Secrets are for hiding stuff.


  • posted by Richard
  • Sun, Apr 28, 2002 8:40am

quote:


The big problem is that they still are not at parity with Safeway. Until they get parity, Safeway will continue to beat concessions out of its employees.


Years ago, there was virtually no competition in Canada's retail grocery industry. Except for the odd anomaly, all major contracts within a region had basically the same contract. The only edge that an employer had was its ability to manage well or its economies of scale. The deal was, the big player went first and there was a tacit understanding that all others would follow the big player's lead.

It's only when the UFCW started to offer deals in return for members that the real competition started. Not only did the UFCW master the art of the two tier contract, they preceded that by allowing the same local to have two different contracts. One for Safeway and everybody else, and one dirt-cheap one for Westfair Foods.

Now the UFCW tries to give a semblance of dignity to their CAs by making sure the top end looks great. However, those who make it to the top end are few and far between. And when you consider that even those with the fortitude to make it to the top, they don't have any guarantee that they will ever achieve full-time status.

Hang your heads low UFCW. Hang your heads real low.

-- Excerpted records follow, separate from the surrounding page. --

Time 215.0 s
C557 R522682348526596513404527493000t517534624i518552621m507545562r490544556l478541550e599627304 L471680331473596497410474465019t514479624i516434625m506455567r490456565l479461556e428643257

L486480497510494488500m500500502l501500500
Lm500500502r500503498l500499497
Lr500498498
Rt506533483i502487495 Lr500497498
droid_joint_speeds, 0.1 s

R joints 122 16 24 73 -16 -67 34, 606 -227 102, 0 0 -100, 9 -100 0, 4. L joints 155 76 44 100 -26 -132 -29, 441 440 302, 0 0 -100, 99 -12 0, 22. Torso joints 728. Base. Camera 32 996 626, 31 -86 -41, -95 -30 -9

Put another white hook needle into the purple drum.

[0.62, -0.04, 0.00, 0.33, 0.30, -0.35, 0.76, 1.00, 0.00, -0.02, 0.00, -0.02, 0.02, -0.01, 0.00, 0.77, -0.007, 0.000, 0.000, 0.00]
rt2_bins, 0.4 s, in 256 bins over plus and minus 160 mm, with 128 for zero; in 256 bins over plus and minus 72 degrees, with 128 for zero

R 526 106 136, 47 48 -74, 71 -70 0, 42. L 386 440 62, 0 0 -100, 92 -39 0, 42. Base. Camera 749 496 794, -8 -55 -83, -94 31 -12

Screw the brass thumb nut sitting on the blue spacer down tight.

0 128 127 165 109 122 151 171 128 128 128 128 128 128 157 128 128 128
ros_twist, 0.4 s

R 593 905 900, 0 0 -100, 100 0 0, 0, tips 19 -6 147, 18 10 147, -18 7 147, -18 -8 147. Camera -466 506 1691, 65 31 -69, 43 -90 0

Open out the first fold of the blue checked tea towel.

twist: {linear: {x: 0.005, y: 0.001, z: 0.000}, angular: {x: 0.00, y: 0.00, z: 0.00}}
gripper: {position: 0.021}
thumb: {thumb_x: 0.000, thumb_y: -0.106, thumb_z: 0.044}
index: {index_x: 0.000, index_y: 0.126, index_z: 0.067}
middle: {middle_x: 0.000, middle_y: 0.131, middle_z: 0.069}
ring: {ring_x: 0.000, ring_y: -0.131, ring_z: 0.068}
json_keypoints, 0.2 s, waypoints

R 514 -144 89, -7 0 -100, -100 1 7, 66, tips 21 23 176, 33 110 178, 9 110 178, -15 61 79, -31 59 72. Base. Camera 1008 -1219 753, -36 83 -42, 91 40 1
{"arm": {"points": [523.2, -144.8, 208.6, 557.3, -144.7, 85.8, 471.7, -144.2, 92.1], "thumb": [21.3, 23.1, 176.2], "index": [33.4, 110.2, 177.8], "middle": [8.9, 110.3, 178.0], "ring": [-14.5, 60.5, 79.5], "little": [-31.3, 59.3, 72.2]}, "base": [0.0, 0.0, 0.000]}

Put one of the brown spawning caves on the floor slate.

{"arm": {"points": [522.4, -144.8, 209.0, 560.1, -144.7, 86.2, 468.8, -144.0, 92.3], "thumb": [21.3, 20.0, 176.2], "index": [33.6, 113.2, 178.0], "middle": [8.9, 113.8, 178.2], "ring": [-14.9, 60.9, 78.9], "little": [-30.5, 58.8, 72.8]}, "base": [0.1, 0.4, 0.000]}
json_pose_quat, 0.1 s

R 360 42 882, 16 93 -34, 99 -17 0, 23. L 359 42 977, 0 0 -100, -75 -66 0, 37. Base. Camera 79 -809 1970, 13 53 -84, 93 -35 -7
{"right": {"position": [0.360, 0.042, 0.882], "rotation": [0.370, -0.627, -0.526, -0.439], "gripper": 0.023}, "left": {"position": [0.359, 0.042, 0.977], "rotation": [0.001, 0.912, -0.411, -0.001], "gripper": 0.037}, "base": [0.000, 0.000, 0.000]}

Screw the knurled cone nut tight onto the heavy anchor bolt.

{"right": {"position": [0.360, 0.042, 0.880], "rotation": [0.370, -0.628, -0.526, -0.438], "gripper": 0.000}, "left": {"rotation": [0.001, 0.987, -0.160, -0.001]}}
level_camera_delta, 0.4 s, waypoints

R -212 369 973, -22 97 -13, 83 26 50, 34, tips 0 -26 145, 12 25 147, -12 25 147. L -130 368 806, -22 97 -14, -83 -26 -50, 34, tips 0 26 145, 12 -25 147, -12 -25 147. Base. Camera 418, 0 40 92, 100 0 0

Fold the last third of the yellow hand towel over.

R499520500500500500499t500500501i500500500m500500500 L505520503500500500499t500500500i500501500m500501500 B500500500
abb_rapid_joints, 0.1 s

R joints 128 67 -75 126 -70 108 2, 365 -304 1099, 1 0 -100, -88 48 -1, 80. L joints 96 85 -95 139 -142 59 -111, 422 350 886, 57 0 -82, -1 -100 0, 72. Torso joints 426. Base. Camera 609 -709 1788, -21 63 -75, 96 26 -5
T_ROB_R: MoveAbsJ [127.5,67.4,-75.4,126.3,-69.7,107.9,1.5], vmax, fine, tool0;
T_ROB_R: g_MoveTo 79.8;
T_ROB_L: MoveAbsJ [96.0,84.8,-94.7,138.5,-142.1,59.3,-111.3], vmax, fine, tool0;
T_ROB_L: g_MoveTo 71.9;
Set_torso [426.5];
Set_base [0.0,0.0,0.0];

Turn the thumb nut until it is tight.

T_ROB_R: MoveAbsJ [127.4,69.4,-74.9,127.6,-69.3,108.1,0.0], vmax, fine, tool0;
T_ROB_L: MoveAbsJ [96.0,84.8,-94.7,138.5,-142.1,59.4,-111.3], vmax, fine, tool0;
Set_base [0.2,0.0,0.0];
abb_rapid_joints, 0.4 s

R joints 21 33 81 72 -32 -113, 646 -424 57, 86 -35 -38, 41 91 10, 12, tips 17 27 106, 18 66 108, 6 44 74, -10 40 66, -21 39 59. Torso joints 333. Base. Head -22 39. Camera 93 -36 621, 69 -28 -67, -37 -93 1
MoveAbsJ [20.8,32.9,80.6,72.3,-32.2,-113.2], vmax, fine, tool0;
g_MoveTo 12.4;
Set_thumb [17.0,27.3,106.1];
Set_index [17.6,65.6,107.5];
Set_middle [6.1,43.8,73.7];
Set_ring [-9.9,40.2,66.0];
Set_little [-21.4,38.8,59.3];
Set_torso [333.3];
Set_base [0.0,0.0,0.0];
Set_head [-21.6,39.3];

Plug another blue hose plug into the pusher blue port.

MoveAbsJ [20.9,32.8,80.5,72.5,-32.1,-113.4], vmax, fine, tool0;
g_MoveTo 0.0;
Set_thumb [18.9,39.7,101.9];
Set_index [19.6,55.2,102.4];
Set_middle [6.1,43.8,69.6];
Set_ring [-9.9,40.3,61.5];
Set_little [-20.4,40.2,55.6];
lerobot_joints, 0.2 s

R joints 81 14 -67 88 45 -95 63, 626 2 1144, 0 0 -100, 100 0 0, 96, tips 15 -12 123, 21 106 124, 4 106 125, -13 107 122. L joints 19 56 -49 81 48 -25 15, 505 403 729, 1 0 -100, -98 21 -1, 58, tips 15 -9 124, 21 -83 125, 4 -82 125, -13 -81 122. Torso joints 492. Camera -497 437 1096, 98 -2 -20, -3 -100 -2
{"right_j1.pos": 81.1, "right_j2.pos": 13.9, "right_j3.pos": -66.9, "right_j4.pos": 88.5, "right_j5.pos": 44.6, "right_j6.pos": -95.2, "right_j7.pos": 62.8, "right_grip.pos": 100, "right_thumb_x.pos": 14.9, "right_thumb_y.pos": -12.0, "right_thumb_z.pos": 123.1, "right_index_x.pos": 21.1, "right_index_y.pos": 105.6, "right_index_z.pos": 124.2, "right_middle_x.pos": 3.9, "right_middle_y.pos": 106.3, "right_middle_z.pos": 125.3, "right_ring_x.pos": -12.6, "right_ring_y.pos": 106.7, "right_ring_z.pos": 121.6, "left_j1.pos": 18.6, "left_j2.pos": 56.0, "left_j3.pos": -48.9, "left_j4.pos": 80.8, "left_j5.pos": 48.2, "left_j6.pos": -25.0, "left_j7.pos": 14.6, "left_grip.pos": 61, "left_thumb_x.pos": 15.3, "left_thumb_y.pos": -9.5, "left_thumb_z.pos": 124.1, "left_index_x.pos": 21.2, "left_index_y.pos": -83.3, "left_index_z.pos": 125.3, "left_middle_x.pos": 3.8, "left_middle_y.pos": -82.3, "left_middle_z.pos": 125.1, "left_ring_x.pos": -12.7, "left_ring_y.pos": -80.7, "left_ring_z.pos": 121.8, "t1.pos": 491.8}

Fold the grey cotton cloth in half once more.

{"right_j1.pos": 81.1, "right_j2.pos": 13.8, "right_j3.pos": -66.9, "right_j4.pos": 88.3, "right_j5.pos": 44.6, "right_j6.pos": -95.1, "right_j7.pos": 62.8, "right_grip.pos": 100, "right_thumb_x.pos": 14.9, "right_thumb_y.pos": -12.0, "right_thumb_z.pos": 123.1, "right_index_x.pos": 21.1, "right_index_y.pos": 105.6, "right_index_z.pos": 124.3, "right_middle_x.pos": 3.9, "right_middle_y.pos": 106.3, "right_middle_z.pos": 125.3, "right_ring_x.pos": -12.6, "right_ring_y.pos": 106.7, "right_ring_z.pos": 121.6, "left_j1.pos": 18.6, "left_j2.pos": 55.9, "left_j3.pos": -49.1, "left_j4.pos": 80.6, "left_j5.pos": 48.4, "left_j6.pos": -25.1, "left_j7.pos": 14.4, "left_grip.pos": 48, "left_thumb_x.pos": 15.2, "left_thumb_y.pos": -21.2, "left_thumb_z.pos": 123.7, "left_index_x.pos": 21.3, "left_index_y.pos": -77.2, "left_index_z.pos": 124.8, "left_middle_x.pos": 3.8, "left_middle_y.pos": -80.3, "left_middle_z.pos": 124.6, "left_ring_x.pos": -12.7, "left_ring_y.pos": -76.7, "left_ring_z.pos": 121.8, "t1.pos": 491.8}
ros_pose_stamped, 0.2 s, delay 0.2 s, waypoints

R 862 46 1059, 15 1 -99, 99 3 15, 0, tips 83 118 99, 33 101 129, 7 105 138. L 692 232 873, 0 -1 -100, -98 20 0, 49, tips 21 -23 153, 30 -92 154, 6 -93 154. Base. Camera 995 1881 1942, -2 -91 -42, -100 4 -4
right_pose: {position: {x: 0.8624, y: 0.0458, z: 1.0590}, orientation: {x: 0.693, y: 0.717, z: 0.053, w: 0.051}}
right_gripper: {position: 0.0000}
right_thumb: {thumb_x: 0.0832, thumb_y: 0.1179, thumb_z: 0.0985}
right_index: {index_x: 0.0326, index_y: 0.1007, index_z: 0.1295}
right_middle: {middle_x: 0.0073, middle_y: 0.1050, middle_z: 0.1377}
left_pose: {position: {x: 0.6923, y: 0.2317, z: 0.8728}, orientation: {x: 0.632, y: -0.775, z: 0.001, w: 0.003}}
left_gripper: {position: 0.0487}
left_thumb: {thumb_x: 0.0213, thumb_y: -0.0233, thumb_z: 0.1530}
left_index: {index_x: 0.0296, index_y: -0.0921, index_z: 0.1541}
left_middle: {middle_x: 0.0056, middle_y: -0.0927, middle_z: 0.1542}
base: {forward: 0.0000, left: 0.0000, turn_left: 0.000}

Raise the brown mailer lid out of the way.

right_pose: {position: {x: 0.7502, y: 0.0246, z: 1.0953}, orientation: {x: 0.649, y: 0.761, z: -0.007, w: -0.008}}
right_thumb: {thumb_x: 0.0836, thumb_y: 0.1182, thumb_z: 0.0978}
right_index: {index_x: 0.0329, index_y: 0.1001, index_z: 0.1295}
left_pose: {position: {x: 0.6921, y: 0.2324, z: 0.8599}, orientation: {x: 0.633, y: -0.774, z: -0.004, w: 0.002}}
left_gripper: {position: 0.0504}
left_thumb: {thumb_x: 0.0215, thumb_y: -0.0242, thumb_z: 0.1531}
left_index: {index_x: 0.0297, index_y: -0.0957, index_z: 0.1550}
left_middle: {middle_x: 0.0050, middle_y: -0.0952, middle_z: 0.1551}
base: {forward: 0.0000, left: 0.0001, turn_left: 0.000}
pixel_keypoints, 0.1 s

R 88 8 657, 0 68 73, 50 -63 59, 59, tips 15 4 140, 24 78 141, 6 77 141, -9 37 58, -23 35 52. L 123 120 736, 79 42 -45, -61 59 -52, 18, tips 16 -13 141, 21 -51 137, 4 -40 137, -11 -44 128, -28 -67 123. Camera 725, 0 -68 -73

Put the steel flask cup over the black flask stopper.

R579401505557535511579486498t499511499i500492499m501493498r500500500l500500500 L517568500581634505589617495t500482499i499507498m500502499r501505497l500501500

  • posted by Jeff-Hulk-Hemp
  • Sun, Apr 28, 2002 8:16pm

The problem with Slaveway (aka) Safeway is this and we know what you people are going thur in Canada !In the Dominicks disvison our contact runs out Nov 9rd of this year !In our contact right now Management cant stock shevles or cut the hours so bad like they are !Infact we are filing grivances for Store Margers and Co-Marngers checking out coumsters and bagging !Of crouse the company says really busy but when they the hours down to the bone that forces the union to do one thing thats go to court !You see in our curret contact its no strike /lookout in the contact .Safeway will find lop holes in the contact .Thats how much of a stumb bag company this is and come Nov 9 rd Slaveway will get whats coming to them !

  • posted by Scott Mcpherson
  • Sun, Apr 28, 2002 11:27pm

quote:


'Right from the beginning, our members told us that real issue for them was respect,' said Hesse


Hey Tom, sell crazy someplace else...we're all stocked up here.